Bemdito

Domingo, na esquina que dá para o bar

O que um bar tem a contar sobre um dia de domingo?
POR Felipe Pinheiro

Da esquina vejo o bar e o ânimo cauteloso das vésperas de segunda. Vejo a rajada das 15 horas assoprar o calor do calçamento, que desde as 10 da manhã ardia miragens. Vejo as mulheres e os homens, trabalhadoras e trabalhadores, espremendo-se e zumbindo nas mesas em um ávido enxame. 

Vejo a cordilheira de garrafas entrecortando as mesas. Vejo a alegria humilde pela graça de existir e a tristeza resignada pela monotonia de estar vivo, dissolvidas na fumaça de cigarro e no vapor das panelas ferventes. 

Vejo a dona do bar engrossar o caldo, afinar o pirão, raspar o tacho, separar nas sobras o que vai para o lixo e o que vai para o cachorro, que monta guarda na porta, em faminta paciência, agoniada disciplina. A vejo conter o Vesúvio no fogão e escalar o Evereste na pia de louça, os braços torneados a colher de pau e esponja de aço.

Vejo seu marido e sócio circular levando cascos, trazendo copos, varrendo cacos, repondo uma floresta em guardanapo, subindo e baixando o volume do som, atendendo clamores musicais, voltando a música da metade porque é bonita demais. O vejo afastar moscas e pedintes com um mesmo abano de mão, as canelas afinadas de andar continentes em um mesmo retângulo de chão.

Vejo o bêbado efusivo tomando para si a responsabilidade de alegrar, de fazer valer a soma da comanda, descartando na mesa irreverências ensinadas pelo álcool; e vejo o amigo cansado colhendo uma reação no copo antes de o corresponder com um sorriso.
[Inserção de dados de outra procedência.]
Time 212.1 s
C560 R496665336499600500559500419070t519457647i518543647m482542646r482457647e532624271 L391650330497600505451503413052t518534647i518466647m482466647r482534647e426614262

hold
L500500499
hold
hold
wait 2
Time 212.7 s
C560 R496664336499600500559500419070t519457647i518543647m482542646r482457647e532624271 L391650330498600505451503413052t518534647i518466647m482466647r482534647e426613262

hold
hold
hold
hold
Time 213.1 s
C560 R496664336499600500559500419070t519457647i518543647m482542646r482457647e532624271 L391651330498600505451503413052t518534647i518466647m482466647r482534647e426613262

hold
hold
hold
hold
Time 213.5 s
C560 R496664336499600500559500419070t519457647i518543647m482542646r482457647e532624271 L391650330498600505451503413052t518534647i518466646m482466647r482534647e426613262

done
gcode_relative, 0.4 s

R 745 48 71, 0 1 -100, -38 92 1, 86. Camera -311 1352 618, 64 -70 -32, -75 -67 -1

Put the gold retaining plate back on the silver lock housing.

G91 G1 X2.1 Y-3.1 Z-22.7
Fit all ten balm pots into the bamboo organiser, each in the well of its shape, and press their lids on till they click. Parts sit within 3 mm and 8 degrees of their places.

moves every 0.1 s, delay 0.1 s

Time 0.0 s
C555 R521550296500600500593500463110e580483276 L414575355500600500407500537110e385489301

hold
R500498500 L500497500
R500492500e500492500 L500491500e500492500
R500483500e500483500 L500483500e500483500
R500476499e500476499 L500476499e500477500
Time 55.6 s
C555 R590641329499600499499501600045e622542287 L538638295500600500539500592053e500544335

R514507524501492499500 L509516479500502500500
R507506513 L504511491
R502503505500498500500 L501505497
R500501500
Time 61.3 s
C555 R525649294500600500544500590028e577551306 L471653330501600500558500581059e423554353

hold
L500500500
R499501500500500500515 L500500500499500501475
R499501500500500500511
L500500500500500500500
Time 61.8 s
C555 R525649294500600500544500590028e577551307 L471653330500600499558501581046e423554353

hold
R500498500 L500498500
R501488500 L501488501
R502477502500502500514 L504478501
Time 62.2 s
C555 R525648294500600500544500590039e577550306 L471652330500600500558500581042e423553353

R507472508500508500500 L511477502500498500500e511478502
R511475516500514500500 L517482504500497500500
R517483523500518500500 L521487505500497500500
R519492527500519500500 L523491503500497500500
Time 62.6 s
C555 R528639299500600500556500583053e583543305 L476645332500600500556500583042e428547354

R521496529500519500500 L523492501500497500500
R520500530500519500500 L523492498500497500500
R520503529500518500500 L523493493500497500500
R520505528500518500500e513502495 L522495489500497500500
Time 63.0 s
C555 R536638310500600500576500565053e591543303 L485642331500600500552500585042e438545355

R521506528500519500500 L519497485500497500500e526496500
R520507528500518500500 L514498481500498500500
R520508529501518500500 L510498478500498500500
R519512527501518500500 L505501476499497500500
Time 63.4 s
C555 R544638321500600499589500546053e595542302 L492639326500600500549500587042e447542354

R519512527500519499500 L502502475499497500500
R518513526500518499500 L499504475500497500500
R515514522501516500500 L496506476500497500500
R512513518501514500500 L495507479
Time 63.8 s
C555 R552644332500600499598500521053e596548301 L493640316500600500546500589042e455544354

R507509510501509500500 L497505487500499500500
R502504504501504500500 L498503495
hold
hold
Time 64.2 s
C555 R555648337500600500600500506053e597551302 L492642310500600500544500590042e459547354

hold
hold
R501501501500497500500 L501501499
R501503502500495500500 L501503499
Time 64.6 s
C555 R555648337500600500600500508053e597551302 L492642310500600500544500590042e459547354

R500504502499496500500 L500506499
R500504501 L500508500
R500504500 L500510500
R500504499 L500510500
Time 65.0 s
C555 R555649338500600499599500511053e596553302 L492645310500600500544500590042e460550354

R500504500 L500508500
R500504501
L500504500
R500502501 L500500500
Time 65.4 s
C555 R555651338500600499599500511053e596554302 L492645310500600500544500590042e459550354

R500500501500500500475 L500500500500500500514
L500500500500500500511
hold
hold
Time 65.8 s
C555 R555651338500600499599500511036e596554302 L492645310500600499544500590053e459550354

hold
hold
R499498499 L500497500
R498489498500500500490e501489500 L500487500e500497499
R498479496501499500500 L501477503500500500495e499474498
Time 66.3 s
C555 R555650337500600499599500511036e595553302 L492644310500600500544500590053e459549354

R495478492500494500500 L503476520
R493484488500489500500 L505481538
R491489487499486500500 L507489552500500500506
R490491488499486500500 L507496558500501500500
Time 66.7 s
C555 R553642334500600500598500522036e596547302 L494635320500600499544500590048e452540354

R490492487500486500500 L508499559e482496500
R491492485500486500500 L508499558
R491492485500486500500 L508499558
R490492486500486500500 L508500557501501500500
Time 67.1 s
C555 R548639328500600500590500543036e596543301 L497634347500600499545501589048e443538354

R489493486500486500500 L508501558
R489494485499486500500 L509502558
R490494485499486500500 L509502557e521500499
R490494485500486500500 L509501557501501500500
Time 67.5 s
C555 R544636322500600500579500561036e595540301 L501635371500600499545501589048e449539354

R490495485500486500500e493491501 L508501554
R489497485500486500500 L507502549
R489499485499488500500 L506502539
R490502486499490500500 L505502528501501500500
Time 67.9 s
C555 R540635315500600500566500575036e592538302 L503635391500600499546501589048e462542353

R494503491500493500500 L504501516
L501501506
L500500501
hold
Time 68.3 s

O sorriso vem trazido no gole.

Vejo a criança aborrecida pedindo para ir embora, o enfado, a lamúria, a frustração com o pai desinibido, o ressentimento com a mãe extrovertida, o insuportável de vê-los descompostos, irreconhecíveis, dançando, ridículos, rindo com todos os dentes; quando não ariscos, magoados, chorando com a boca inteira. A mecha de cabelo da mãe colada na testa empapada de suor, o zíper do pai esquecido aberto. E então, vejo o sono escapista da criança no colo ordeiro da tia solteirona. O bar treina a criança para ser filha dos pais que tem, incondicionalmente. 

No amarelo cálido da última hora de luz solar, conforme o dia derrete no poente, o domingo vai fugindo leviano, contra a vontade de quem a ele se agarra. Vão se espalhando os soluços de gula, os arrotos de empacho, os bocejos de rendição, os suspiros precoces da ressaca moral. O piscar lânguido das pestanas. O calçamento esfriando, o caldo coagulando nas panelas. O travor da saideira.

À primeira pincelada da noite no céu, acende no bar o clarão flagrante e recriminatório das fluorescentes, e a segunda-feira traz seu autoritário aviso prévio. Vejo o enxame, mesa a mesa, ir morrendo por falta de gole. Os dentes se escondem do sorriso, a boca tranca o pranto. Os donos do bar aferem o lucro em comanda paga e o prejuízo em copo americano quebrado. A criança acorda e corre para o carro, aliviada. Vai embora. A segunda trará de volta seus pais, sãos e salvos. 

Fica por lá o cachorro rueiro, empanturrado de sobras, mas lambendo ossos e pelancas, em seu triste e vitalício medo de morrer de fome.Com frequência, um dia tem cara de outro: quinta tem cara de sexta, sexta tem cara de sábado, terça tem cara de segunda. O domingo não. O domingo não tem gene recessivo. O domingo matou todos os seus sósias. Domingo só tem cara de domingo, sempre. O bar não me deixa mentir.